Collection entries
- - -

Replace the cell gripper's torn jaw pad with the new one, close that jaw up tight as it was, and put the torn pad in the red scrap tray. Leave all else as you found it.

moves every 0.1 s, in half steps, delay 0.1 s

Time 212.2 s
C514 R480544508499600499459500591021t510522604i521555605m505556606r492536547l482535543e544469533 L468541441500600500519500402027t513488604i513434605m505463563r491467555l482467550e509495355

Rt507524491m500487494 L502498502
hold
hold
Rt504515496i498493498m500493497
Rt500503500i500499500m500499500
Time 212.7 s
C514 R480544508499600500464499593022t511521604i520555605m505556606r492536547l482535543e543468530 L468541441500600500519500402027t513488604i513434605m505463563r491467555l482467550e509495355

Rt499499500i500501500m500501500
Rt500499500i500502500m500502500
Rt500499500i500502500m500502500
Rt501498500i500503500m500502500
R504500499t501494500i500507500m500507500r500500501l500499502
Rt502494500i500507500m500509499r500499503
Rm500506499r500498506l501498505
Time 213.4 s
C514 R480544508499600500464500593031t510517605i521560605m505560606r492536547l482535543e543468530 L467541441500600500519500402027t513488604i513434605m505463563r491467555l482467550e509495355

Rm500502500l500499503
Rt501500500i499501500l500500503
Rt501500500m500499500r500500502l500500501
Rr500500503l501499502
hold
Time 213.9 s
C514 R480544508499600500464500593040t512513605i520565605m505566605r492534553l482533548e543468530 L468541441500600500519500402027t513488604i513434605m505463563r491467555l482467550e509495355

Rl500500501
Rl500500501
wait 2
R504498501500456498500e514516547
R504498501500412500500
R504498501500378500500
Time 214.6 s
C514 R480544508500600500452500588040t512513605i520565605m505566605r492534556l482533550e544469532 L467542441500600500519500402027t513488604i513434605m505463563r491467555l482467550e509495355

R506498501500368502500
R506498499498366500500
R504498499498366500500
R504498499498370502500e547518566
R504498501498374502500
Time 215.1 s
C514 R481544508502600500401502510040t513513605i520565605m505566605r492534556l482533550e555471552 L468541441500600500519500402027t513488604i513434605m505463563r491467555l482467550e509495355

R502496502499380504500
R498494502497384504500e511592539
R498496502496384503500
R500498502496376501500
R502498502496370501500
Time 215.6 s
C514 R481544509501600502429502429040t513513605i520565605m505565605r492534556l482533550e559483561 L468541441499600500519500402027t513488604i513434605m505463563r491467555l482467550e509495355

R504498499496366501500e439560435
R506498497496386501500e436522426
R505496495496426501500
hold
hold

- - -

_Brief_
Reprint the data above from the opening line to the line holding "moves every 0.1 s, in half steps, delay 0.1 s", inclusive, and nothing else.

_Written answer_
Replace the cell gripper's torn jaw pad with the new one, close that jaw up tight as it was, and put the torn pad in the red scrap tray. Leave all else as you found it.

moves every 0.1 s, in half steps, delay 0.1 s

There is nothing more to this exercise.